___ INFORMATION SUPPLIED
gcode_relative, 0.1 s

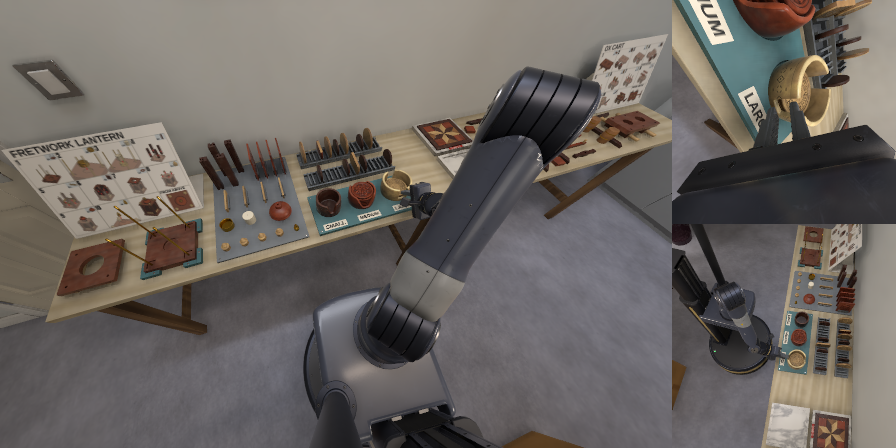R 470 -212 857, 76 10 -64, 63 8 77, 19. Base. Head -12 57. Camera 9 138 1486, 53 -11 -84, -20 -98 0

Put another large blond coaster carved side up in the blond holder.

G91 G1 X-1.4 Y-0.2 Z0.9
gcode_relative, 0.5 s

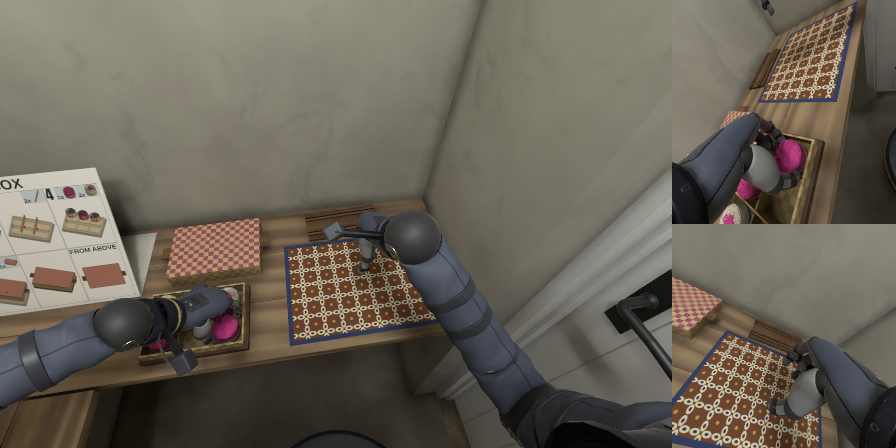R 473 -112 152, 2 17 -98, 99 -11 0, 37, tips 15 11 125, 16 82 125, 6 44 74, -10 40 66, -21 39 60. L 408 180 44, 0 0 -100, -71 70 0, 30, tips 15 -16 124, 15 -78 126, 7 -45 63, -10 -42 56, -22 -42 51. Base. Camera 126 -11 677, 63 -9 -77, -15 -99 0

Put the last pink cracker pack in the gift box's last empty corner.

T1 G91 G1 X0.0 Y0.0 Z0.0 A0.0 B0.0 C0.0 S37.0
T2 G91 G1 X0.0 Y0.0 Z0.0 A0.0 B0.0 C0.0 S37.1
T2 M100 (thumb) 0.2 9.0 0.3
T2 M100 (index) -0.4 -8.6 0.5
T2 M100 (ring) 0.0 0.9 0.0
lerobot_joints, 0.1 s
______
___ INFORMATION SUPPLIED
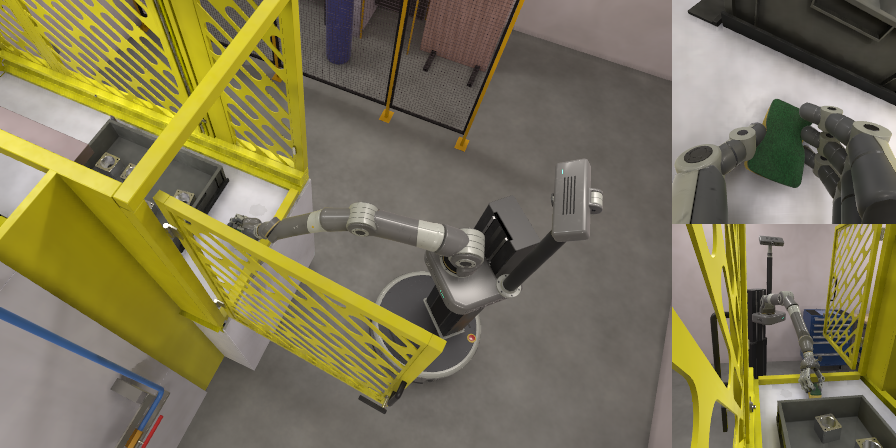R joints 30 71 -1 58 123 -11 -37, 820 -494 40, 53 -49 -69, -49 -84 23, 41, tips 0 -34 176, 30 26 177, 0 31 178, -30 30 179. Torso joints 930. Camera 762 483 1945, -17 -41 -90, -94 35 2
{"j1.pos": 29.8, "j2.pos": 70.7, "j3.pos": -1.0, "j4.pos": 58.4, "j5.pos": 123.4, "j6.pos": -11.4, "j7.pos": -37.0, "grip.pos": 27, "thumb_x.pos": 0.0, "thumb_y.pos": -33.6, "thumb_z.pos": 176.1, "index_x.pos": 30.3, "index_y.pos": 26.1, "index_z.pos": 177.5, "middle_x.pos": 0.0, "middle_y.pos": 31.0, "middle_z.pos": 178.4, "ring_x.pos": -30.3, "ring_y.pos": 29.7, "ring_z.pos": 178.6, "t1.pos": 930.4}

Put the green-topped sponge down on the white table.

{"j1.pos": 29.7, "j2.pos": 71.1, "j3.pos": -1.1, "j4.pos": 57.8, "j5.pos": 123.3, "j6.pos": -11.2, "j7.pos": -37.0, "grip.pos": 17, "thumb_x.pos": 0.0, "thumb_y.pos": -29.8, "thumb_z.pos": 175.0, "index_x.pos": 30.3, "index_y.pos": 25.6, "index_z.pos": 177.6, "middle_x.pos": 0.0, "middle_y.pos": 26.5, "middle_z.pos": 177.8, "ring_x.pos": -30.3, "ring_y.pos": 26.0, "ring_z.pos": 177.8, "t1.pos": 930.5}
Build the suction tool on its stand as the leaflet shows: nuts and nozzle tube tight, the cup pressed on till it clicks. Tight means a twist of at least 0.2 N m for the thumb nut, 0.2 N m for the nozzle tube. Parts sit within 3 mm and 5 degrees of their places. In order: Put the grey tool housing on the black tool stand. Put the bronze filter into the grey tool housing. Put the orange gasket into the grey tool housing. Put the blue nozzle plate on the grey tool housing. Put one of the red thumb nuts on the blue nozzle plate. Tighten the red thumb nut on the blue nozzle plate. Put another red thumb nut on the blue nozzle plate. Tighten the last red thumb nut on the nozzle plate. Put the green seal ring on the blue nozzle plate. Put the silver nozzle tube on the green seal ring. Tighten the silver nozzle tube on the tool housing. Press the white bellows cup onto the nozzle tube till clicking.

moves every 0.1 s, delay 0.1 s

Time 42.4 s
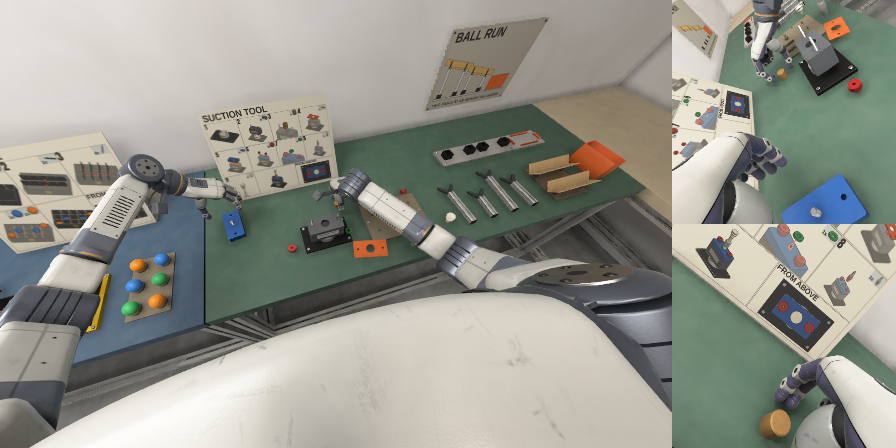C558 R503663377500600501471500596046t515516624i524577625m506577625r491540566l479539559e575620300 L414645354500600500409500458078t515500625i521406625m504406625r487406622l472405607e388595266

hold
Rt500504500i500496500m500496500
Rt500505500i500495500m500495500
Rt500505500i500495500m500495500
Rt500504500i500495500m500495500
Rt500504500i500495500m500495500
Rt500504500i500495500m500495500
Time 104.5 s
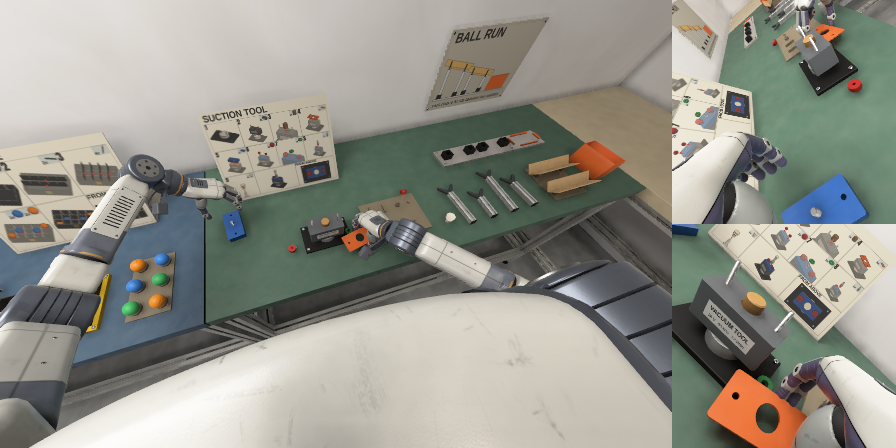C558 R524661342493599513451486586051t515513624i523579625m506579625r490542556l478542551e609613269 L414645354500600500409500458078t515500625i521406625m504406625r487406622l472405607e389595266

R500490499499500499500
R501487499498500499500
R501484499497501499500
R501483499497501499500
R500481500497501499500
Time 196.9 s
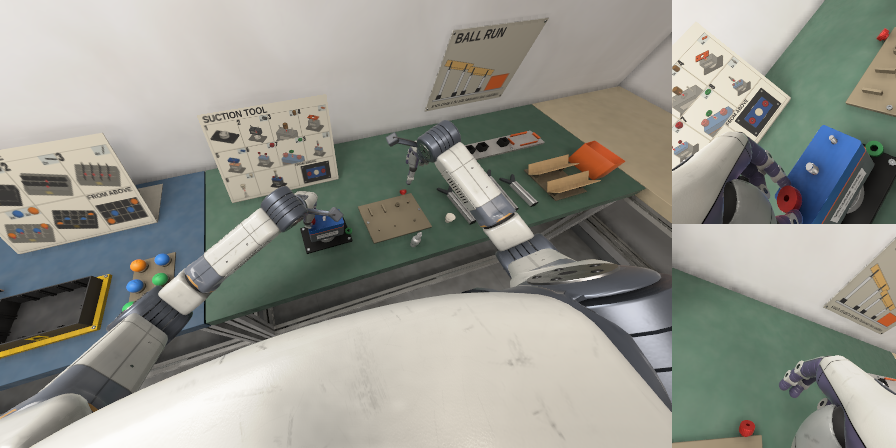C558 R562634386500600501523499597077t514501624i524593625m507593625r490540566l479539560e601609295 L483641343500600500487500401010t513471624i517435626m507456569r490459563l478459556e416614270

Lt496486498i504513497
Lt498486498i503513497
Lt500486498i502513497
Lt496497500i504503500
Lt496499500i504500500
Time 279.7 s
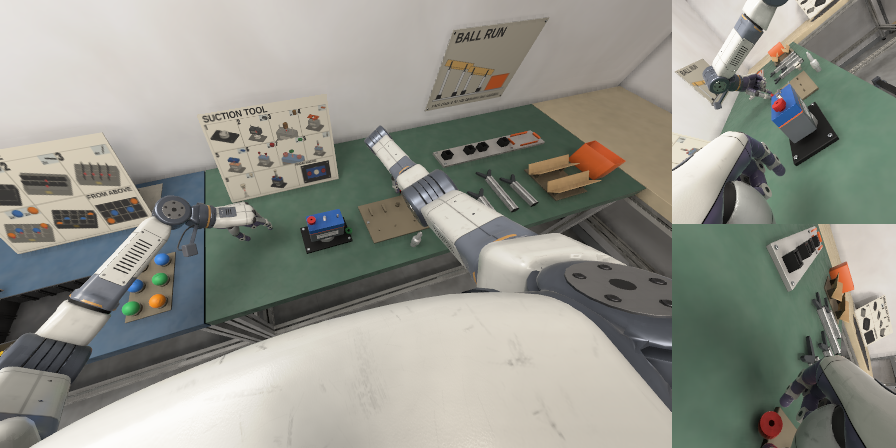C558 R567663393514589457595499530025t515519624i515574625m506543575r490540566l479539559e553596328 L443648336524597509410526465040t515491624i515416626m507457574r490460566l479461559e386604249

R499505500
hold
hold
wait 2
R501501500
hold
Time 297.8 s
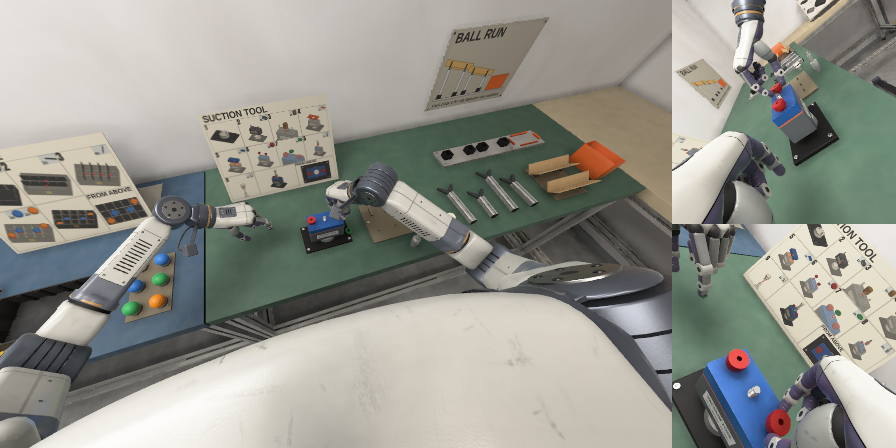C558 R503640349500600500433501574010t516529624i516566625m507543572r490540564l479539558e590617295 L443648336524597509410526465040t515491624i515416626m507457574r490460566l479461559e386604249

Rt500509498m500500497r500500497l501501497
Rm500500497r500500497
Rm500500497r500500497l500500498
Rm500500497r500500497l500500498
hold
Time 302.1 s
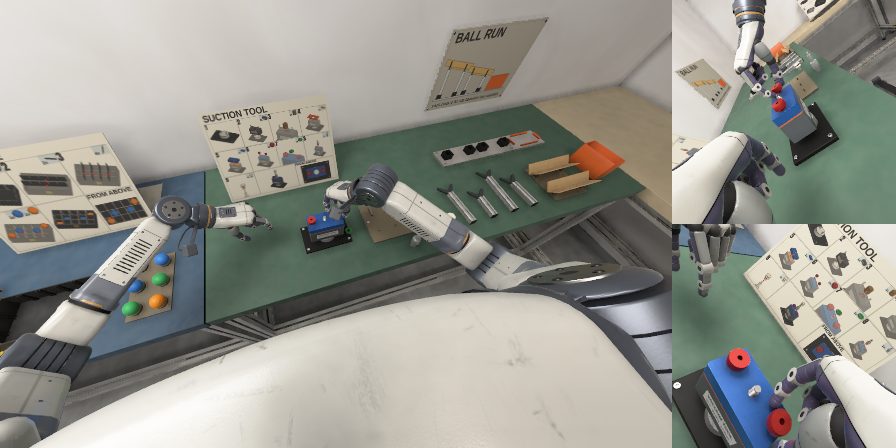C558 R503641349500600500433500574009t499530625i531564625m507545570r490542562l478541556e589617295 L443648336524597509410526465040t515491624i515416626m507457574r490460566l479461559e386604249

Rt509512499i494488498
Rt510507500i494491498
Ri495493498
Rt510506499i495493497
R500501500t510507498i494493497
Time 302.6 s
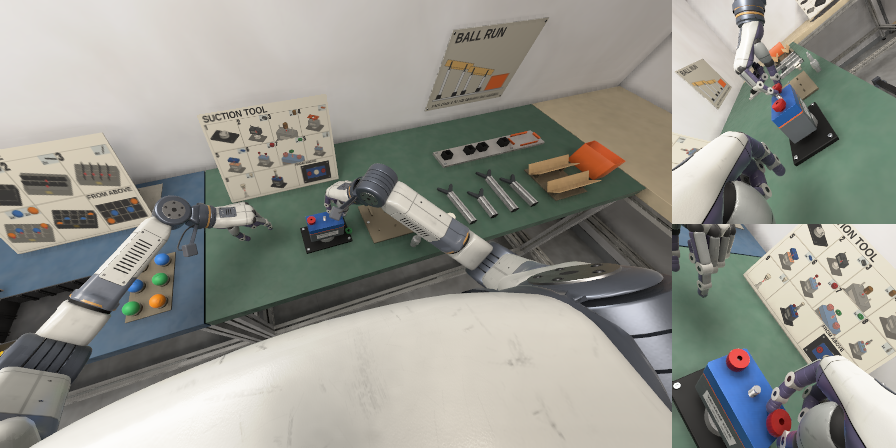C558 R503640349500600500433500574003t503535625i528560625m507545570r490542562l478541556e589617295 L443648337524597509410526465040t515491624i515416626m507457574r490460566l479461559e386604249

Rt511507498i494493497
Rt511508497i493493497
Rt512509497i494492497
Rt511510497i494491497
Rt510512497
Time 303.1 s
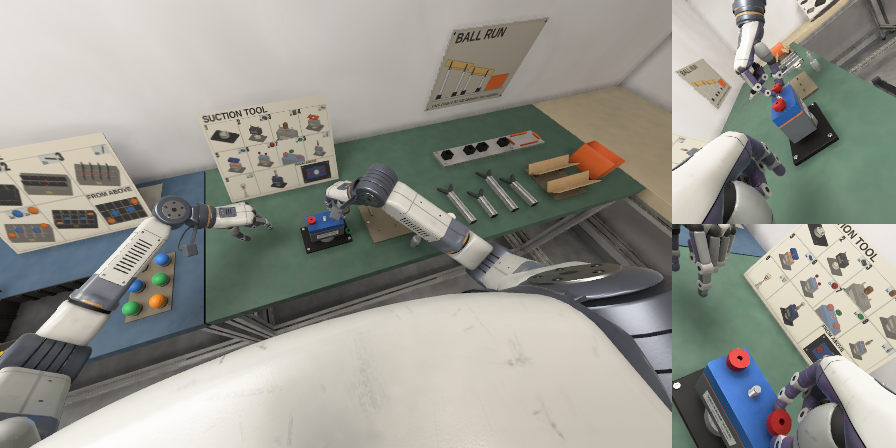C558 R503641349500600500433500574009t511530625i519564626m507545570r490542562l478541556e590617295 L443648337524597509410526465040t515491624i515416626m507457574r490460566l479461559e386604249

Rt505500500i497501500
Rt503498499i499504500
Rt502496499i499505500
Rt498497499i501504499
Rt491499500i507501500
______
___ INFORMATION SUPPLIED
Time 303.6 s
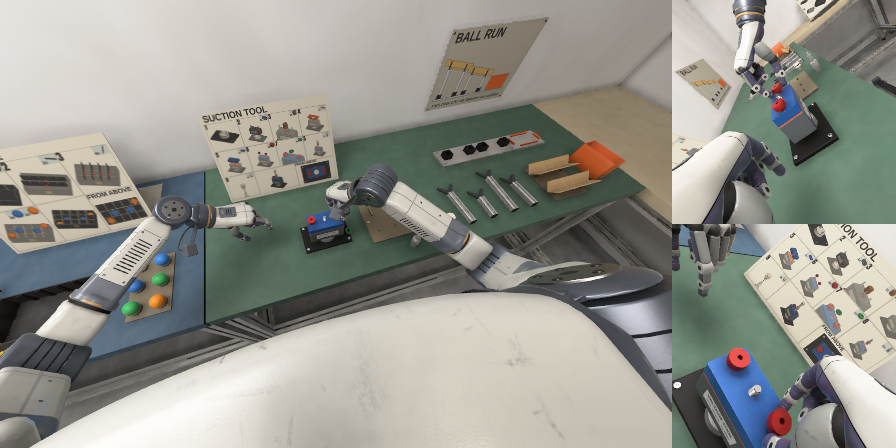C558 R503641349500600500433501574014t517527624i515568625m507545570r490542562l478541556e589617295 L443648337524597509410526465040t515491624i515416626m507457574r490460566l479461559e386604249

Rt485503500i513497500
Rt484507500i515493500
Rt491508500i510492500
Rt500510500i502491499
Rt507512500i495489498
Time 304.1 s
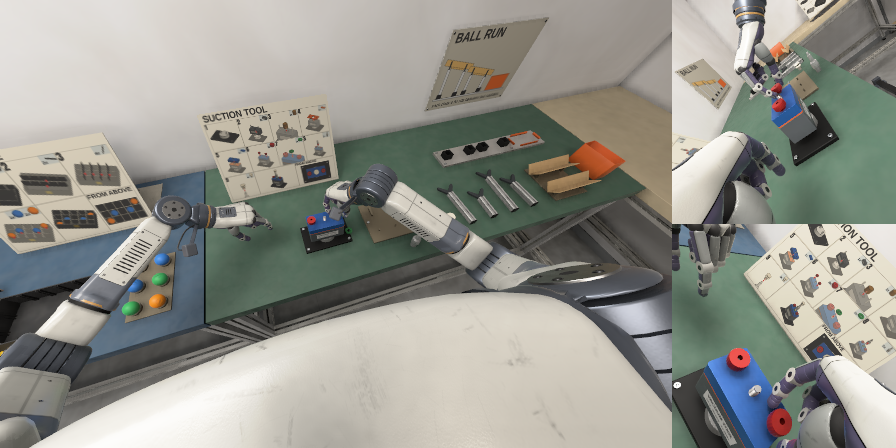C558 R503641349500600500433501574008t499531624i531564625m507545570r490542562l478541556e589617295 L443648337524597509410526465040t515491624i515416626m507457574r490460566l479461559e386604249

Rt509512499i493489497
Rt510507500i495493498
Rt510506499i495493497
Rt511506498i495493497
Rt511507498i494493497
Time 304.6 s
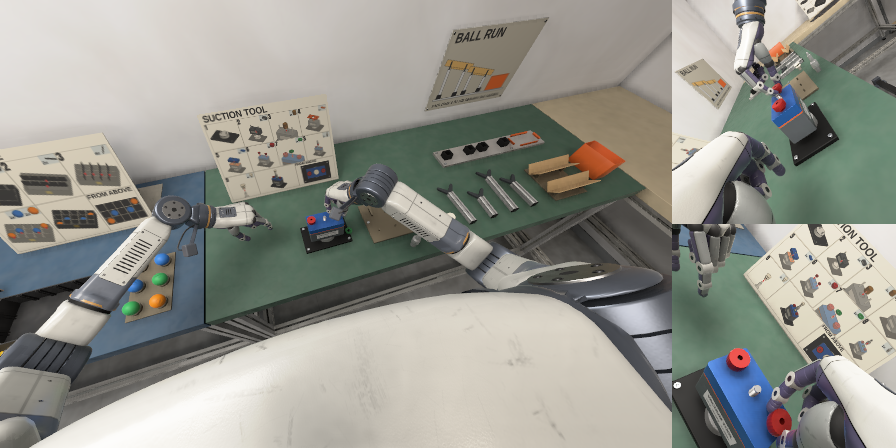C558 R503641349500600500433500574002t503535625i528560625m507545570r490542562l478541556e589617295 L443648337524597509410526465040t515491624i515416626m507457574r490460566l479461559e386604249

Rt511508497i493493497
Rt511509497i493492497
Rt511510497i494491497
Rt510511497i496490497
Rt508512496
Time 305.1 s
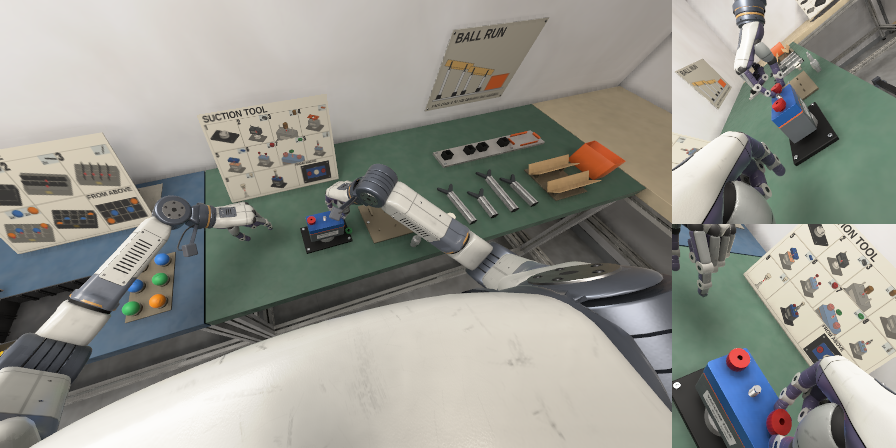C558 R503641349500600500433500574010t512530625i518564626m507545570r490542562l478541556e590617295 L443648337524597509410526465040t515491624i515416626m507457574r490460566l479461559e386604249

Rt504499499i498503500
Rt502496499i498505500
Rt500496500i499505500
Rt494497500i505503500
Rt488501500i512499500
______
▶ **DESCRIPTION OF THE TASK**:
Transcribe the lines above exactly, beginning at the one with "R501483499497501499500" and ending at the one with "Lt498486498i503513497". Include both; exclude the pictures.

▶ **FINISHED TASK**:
R501483499497501499500
R500481500497501499500
Time 196.9 s
C558 R562634386500600501523499597077t514501624i524593625m507593625r490540566l479539560e601609295 L483641343500600500487500401010t513471624i517435626m507456569r490459563l478459556e416614270

Lt496486498i504513497
Lt498486498i503513497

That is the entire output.